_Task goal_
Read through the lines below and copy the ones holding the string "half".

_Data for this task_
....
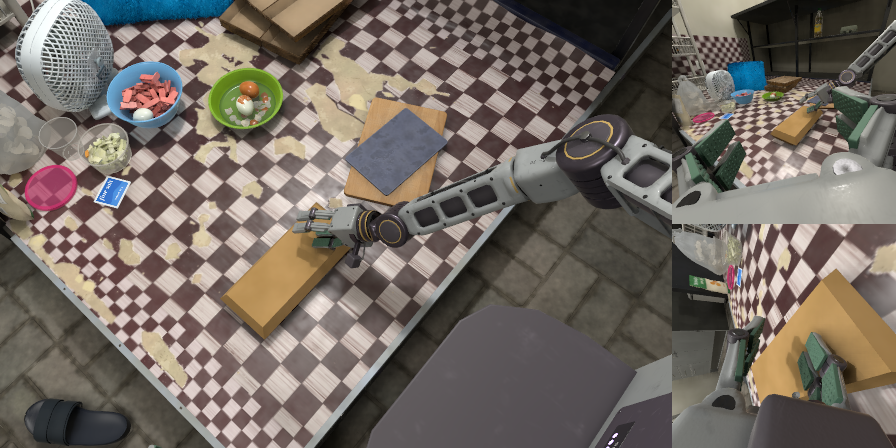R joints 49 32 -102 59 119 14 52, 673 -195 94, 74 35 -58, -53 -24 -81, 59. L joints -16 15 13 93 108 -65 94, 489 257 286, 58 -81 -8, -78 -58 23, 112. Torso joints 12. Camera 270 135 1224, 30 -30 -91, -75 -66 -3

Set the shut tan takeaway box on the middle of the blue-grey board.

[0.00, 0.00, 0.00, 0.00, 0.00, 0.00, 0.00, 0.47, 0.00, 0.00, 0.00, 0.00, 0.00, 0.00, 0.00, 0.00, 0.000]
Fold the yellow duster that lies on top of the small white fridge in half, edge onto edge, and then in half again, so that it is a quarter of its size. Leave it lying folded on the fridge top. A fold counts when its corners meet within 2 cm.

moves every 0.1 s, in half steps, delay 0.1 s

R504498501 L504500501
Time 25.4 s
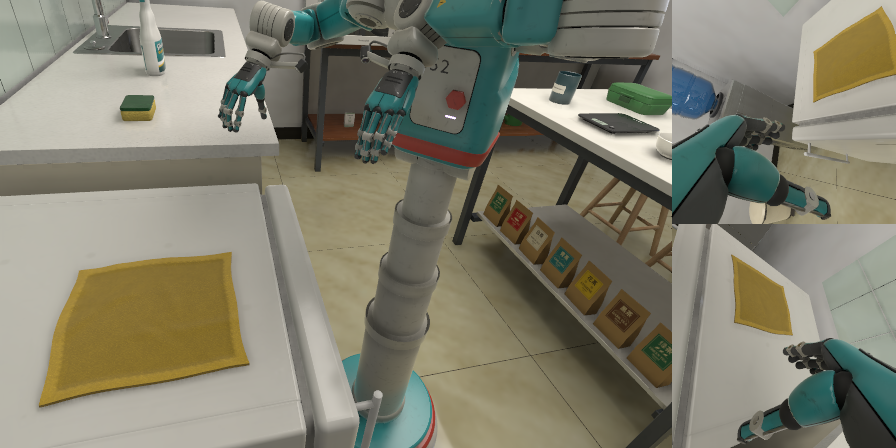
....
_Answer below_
Fold the yellow duster that lies on top of the small white fridge in half, edge onto edge, and then in half again, so that it is a quarter of its size. Leave it lying folded on the fridge top. A fold counts when its corners meet within 2 cm.
moves every 0.1 s, in half steps, delay 0.1 s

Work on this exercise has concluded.